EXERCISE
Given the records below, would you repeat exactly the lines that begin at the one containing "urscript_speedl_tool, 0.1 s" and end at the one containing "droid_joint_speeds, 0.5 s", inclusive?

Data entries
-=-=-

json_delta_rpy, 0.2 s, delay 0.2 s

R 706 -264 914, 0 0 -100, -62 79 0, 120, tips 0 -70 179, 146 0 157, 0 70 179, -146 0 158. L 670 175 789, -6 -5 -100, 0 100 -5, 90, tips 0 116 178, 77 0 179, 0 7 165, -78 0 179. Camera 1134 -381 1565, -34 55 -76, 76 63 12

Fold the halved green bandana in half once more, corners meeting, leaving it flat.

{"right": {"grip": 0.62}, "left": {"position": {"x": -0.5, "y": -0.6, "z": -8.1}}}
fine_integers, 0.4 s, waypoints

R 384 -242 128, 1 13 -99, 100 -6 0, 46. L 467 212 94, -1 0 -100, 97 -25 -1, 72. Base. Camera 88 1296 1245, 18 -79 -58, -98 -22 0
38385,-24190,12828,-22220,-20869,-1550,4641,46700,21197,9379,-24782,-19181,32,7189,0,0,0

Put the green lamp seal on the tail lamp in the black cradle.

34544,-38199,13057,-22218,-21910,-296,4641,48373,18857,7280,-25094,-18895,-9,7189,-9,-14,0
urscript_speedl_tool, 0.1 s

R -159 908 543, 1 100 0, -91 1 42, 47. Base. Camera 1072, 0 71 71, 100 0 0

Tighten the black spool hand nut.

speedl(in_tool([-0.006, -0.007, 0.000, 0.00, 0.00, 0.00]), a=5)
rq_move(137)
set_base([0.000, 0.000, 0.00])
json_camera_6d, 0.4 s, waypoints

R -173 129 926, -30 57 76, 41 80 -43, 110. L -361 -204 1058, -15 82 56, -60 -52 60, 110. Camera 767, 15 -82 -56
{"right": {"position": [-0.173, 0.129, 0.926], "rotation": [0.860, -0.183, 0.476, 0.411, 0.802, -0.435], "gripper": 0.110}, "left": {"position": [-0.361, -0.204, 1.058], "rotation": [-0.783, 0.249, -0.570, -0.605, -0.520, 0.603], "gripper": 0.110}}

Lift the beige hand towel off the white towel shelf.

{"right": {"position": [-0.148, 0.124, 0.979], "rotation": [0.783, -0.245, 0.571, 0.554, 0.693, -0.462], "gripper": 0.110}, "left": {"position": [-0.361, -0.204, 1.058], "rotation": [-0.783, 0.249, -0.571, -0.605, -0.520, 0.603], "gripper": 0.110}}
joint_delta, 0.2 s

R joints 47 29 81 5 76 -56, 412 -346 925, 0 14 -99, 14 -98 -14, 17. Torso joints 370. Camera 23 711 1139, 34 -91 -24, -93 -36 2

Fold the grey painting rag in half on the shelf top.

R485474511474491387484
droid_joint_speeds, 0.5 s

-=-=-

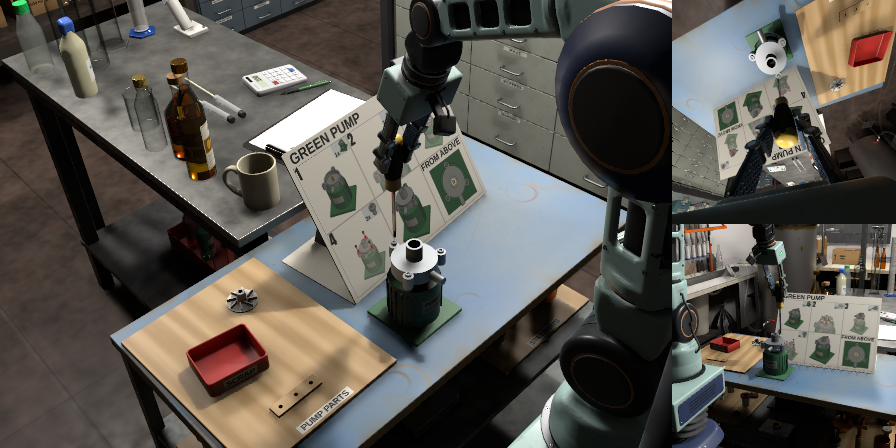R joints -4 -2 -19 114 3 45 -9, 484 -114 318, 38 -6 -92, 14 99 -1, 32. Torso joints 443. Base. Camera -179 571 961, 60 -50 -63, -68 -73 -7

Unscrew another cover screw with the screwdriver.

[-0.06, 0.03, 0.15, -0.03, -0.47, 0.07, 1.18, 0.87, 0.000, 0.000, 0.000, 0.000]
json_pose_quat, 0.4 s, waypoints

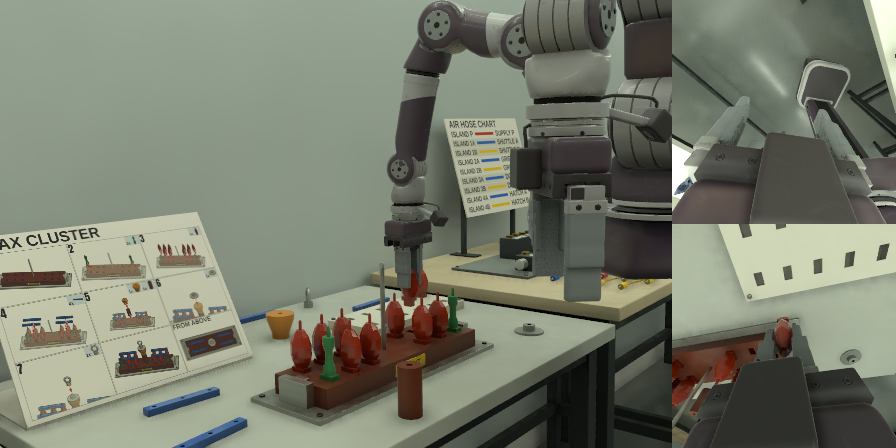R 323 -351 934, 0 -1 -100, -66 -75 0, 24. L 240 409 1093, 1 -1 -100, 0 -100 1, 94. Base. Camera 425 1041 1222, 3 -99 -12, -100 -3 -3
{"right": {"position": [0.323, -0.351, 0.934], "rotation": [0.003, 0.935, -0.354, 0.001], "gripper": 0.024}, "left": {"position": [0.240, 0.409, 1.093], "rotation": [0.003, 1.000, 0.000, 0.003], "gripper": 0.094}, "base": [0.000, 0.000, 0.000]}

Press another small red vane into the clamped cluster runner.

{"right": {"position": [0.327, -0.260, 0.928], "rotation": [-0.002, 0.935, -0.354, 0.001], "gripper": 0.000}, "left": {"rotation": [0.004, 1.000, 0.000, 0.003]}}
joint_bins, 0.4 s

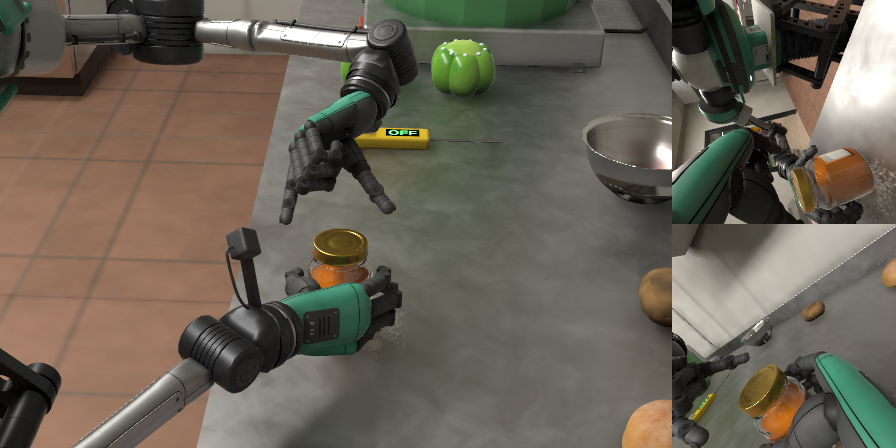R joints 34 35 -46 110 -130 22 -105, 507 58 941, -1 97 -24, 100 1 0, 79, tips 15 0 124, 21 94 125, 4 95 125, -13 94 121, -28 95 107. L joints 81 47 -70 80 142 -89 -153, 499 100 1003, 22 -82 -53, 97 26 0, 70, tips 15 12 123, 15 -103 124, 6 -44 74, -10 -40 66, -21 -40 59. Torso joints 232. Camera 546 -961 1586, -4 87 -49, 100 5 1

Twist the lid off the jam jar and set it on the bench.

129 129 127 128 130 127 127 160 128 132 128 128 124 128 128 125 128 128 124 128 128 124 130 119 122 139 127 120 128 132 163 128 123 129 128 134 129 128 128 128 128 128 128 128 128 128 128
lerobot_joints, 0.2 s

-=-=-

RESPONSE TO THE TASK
urscript_speedl_tool, 0.1 s

R -159 908 543, 1 100 0, -91 1 42, 47. Base. Camera 1072, 0 71 71, 100 0 0

Tighten the black spool hand nut.

speedl(in_tool([-0.006, -0.007, 0.000, 0.00, 0.00, 0.00]), a=5)
rq_move(137)
set_base([0.000, 0.000, 0.00])
json_camera_6d, 0.4 s, waypoints

R -173 129 926, -30 57 76, 41 80 -43, 110. L -361 -204 1058, -15 82 56, -60 -52 60, 110. Camera 767, 15 -82 -56
{"right": {"position": [-0.173, 0.129, 0.926], "rotation": [0.860, -0.183, 0.476, 0.411, 0.802, -0.435], "gripper": 0.110}, "left": {"position": [-0.361, -0.204, 1.058], "rotation": [-0.783, 0.249, -0.570, -0.605, -0.520, 0.603], "gripper": 0.110}}

Lift the beige hand towel off the white towel shelf.

{"right": {"position": [-0.148, 0.124, 0.979], "rotation": [0.783, -0.245, 0.571, 0.554, 0.693, -0.462], "gripper": 0.110}, "left": {"position": [-0.361, -0.204, 1.058], "rotation": [-0.783, 0.249, -0.571, -0.605, -0.520, 0.603], "gripper": 0.110}}
joint_delta, 0.2 s

R joints 47 29 81 5 76 -56, 412 -346 925, 0 14 -99, 14 -98 -14, 17. Torso joints 370. Camera 23 711 1139, 34 -91 -24, -93 -36 2

Fold the grey painting rag in half on the shelf top.

R485474511474491387484
droid_joint_speeds, 0.5 s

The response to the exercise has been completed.